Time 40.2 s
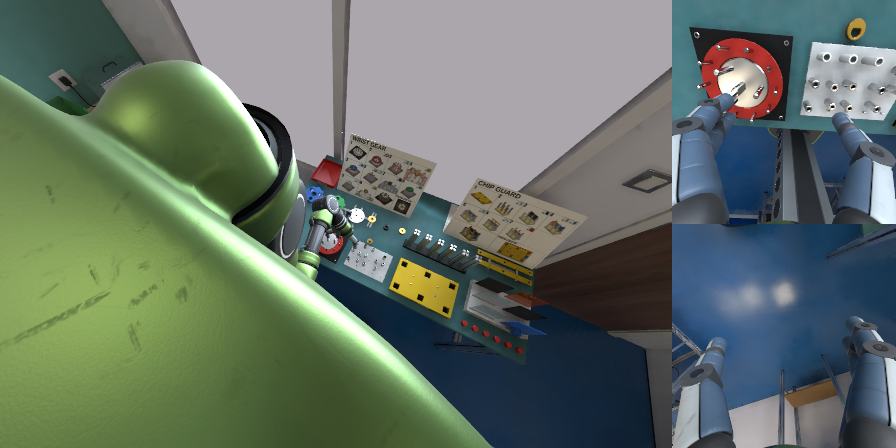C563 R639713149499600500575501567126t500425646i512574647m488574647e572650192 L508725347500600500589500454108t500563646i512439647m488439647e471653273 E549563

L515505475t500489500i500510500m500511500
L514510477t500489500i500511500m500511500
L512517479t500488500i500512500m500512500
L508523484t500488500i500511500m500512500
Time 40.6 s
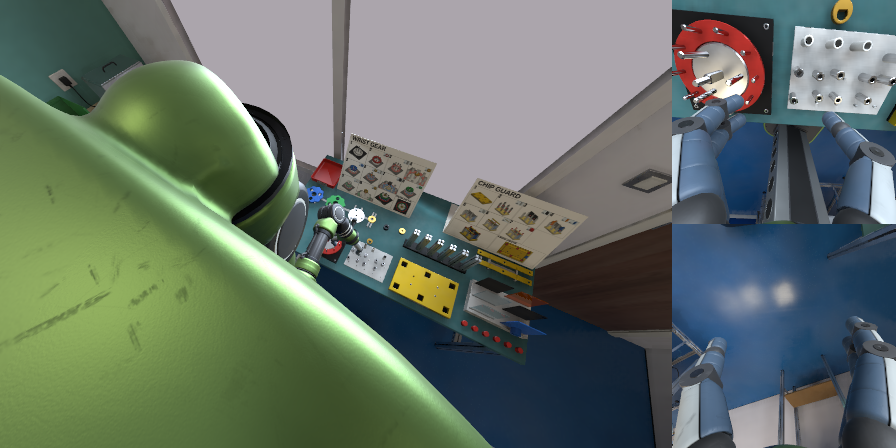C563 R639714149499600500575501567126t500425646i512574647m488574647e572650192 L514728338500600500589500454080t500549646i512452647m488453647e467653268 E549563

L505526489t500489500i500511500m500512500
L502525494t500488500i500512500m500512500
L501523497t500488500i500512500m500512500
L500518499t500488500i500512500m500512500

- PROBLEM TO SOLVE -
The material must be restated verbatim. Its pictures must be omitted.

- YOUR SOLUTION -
Time 40.2 s
C563 R639713149499600500575501567126t500425646i512574647m488574647e572650192 L508725347500600500589500454108t500563646i512439647m488439647e471653273 E549563

L515505475t500489500i500510500m500511500
L514510477t500489500i500511500m500511500
L512517479t500488500i500512500m500512500
L508523484t500488500i500511500m500512500
Time 40.6 s
C563 R639714149499600500575501567126t500425646i512574647m488574647e572650192 L514728338500600500589500454080t500549646i512452647m488453647e467653268 E549563

L505526489t500489500i500511500m500512500
L502525494t500488500i500512500m500512500
L501523497t500488500i500512500m500512500
L500518499t500488500i500512500m500512500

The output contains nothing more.